From the Guidelines
Uremic pleural effusion should be managed with serial thoracocentesis as the first treatment option, reserving indwelling pleural catheters (IPCs) or attempted talc pleurodesis for refractory cases, according to the most recent guidelines. This approach is based on the limited evidence available, including a recent statement from the European Respiratory Journal 1, which highlights the frailty and poor prognosis of patients with end-stage renal failure (ESRF) and the need for palliative intent in treating pleural effusions. The commonest cause of pleural effusions in this population is fluid overload, but not all patients present with bilateral effusions or transudates, and there is a significant risk of pleural infection or malignancy.
Key considerations in managing uremic pleural effusion include:
- Aggressive medical management or renal replacement therapy (RRT) can adequately treat pleural effusions due to fluid overload, but adverse event rates can limit this approach 1
- Pleural interventions, such as serial thoracocentesis, have been shown to be relatively safe across several observational studies 1
- The choice of pleural intervention should be guided by patient choice and available treatment methods, with similar symptomatic relief achieved by repeat thoracocentesis alone compared to IPCs in observational studies 1
- IPCs or attempted talc pleurodesis should be reserved for refractory cases, given the high adverse event rate and increased drainage volume with IPCs seen in RCTs of benign pleural effusions 1
In clinical practice, it is essential to prioritize the management of uremic pleural effusion based on the individual patient's needs and prognosis, taking into account the potential risks and benefits of different treatment options. Regular monitoring of kidney function, electrolytes, and fluid status is crucial for effective management, and cross-sectional imaging should be considered early in the diagnostic pathway if there is clinical suspicion of pleural infection or malignancy 1.
From the Research
Definition and Causes of Uremic Pleural Effusion
- Uremic pleural effusion is a relatively common occurrence in patients with end-stage renal disease (ESRD) 2.
- It is caused by uremia, which can lead to the development of hemorrhagic pleural fluid collections in patients who are underdialyzed 2.
- The development of uremic pleural effusions is associated with serosal injury and defective platelet function, leading to transudation of fluid into the pleural space 2.
Clinical Features and Diagnosis
- Patients with uremic pleural effusion may present with dyspnea, cough, weight loss, anorexia, chest pain, and fever 3.
- Pleural fluid analysis may show a serosanguineous or hemorrhagic appearance, with elevated protein and lactic dehydrogenase (LDH) levels, indicating an exudate 4.

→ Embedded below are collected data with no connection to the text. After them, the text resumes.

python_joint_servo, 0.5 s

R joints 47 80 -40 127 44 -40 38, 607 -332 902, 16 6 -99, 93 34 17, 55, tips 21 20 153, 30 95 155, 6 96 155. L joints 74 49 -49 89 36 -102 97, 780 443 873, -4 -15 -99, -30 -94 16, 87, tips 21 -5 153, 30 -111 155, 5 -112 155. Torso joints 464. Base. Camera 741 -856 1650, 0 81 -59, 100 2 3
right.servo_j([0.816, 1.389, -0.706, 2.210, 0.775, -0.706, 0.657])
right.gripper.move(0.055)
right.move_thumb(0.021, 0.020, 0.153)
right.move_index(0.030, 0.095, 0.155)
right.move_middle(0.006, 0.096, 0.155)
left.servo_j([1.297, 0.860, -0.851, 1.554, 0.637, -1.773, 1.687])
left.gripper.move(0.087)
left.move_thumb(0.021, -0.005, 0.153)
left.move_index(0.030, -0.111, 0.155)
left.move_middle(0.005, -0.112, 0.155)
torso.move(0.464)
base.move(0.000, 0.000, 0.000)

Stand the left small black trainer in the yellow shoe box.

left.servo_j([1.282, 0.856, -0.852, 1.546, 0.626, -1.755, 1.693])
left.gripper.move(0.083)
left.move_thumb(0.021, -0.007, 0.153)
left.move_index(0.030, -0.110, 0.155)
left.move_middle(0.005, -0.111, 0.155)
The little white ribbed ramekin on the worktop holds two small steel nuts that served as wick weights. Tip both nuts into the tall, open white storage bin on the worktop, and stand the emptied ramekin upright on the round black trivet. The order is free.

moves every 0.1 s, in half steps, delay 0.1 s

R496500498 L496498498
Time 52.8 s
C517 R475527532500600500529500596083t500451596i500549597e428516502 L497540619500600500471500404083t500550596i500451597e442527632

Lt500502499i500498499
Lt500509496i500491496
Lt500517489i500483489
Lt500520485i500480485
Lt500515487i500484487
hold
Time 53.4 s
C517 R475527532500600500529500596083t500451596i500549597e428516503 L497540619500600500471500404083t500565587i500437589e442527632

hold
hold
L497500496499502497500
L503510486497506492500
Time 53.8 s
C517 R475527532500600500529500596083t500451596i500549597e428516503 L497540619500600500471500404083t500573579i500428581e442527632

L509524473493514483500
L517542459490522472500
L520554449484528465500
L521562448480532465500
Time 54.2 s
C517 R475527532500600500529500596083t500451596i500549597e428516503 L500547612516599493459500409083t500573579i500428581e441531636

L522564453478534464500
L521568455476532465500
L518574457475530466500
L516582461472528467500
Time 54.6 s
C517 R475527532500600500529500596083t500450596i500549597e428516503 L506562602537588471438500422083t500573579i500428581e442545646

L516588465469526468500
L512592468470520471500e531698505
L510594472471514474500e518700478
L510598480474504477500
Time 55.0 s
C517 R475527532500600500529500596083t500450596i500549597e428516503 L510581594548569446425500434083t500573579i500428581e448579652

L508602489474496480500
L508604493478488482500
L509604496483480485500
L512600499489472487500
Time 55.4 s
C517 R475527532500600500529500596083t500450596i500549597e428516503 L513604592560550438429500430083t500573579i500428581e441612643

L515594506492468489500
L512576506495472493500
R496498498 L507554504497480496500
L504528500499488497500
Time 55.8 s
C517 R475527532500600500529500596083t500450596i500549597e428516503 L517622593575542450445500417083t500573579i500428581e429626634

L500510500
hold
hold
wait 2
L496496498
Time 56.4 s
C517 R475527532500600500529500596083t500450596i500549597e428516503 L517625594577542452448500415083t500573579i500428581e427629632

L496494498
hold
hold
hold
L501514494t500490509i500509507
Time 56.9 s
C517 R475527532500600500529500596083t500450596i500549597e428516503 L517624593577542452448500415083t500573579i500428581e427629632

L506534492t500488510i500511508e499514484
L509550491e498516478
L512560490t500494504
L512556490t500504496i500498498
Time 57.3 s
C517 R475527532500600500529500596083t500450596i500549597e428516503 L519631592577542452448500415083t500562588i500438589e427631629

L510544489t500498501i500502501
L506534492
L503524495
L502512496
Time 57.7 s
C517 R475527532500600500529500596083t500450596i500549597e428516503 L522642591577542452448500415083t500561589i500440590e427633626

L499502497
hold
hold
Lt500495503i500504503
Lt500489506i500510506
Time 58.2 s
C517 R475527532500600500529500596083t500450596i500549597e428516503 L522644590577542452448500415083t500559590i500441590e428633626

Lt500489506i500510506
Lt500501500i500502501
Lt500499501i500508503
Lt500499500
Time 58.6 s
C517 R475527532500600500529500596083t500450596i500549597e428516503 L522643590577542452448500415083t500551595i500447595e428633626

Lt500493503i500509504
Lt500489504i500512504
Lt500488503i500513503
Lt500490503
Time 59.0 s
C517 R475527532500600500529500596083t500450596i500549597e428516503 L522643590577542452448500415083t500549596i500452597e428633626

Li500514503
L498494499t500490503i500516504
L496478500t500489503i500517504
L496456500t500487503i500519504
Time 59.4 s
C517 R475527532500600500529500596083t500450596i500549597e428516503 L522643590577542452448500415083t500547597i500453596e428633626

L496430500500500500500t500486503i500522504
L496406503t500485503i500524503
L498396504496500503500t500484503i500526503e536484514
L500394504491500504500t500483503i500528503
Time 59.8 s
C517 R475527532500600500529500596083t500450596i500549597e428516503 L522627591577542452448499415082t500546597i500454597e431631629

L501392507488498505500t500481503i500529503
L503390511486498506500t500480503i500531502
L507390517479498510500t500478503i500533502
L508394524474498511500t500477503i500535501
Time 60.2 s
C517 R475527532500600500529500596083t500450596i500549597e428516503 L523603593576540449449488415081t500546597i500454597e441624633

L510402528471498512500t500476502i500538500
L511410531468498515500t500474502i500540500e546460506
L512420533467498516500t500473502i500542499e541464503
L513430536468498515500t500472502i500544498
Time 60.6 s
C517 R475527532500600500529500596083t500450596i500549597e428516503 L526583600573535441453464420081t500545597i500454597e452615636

- Thoracentesis and pleural biopsy may be necessary to diagnose uremic pleural effusion and rule out other causes of pleural effusion 5, 4.
Treatment and Management
- Treatment of uremic pleural effusion typically involves intensifying dialysis to improve uremic symptoms 2.
- Thoracentesis and chest tube insertion may be necessary to drain the pleural effusion and provide symptomatic relief 5, 3.
- Pleural decortication may be necessary in some cases to manage uremic pleuritis 3.
- The outcome of uremic pleuritis can be improved with continuation of hemodialysis and other interventions 3.
Incidence and Prevalence
- The incidence of pleural effusion in patients receiving long-term hemodialysis is approximately 20.2% 6.
- Uremic pleuritis is a common cause of pleural effusion in patients with chronic hemodialysis, with a rate of 23.7% 3.
- Other frequent etiologies of pleural effusion in patients with chronic hemodialysis include parapneumonic effusion, cardiac failure, and tuberculosis 6, 3.